As the full moon began to rise and its reflection sparkled over the ocean, the intrepid scientists geared up and rolled overboard into the darkness below. Many years of research soon paid off, as it was not long before the first signs of coral spawn were spotted: egg-and-sperm bundles floating in the water column at first, and then bundles being expelled from the polyps of different coral colonies. On this particular night, as the stars seemed to align in the milky way above, it was ironic that the hard coral Galaxea was recorded spawning, it’s thousands of egg bundles reflecting in the torch light, mirroring the stars above. Other corals such as Acropora, were also broody and in the process of releasing eggs and sperm. Witnessing and recording corals spawning underwater for the first time was an exciting way of celebrating the Coral Biodiversity and Ecology team’s 30th anniversary.
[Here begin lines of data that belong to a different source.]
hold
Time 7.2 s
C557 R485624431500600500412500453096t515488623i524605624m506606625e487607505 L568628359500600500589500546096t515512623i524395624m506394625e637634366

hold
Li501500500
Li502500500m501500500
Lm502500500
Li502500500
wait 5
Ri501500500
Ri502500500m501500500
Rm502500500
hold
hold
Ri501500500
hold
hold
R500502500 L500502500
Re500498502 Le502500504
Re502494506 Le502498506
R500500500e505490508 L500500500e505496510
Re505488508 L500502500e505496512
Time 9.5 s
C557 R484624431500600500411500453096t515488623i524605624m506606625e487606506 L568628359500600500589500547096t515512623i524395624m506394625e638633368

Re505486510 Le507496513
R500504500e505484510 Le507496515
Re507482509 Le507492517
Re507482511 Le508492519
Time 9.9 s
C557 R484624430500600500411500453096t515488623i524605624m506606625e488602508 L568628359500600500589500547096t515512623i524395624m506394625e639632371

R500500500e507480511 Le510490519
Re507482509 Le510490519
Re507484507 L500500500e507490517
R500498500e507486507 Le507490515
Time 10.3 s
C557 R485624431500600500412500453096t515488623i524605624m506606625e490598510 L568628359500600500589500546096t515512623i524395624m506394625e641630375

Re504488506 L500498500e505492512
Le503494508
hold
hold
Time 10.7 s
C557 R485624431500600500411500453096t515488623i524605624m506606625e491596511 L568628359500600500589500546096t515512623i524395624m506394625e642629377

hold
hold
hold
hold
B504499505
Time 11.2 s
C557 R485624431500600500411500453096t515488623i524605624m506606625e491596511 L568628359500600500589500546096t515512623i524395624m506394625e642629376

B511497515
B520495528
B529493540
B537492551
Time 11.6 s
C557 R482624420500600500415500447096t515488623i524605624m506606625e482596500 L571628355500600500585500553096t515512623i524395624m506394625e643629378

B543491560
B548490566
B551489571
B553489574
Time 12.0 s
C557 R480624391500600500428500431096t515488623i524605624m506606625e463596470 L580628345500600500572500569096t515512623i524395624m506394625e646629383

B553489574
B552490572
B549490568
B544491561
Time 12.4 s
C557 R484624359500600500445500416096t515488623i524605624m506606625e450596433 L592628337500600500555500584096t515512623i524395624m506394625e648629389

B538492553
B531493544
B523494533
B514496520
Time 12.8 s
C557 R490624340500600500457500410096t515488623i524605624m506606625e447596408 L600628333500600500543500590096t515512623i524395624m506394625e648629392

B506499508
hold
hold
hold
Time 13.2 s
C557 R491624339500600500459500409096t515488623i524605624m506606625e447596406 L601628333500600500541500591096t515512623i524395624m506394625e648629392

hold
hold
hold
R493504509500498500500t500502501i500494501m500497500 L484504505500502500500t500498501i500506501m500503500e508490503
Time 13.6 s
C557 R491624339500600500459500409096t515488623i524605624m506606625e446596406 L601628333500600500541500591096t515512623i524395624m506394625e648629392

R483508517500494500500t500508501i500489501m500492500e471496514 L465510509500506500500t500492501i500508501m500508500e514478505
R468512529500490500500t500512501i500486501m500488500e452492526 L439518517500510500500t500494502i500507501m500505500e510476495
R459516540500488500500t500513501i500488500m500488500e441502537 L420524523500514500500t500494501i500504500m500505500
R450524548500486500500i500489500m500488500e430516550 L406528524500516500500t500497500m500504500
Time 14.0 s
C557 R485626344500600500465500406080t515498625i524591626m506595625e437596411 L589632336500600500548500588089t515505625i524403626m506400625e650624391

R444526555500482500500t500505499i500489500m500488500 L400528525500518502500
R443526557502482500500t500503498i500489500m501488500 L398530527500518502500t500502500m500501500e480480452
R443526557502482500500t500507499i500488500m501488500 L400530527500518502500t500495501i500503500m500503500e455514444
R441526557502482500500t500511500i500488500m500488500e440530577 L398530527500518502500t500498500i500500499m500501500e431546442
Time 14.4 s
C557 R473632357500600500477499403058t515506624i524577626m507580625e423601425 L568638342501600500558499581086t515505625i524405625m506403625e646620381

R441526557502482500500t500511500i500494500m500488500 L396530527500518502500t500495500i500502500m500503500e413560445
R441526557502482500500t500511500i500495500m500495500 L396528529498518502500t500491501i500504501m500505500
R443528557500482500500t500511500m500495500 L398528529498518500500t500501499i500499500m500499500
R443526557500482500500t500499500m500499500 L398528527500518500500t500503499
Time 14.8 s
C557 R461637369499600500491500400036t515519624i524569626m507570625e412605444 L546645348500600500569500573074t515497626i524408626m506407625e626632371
The coral reefs of Sodwana Bay are unique in being the southern-most coral reefs on the African continent. The southward flow of tropical water bathes these reefs in warm clear waters, allowing corals to thrive at this high latitude. These factors have created excellent conditions for luxuriant growth of over 100 different species of corals on the ancient submarine fossilized dunes. When these reefs were discovered in the 1970s, it was thought that they were too far south and marginal to allow for sexual reproduction of corals and it was postulated that the coral communities were dependant on larvae floating southward from Mozambique. Thirty years of research on these reefs by ORI has, however, shown that corals at Sodwana Bay do indeed spawn and exist as self-sustaining populations that are supplemented by larvae from further north. In more tropical regions, such as on the Great Barrier Reef, coral spawning events can be so massive that the slicks of eggs and sperm on the ocean surface can be seen from space!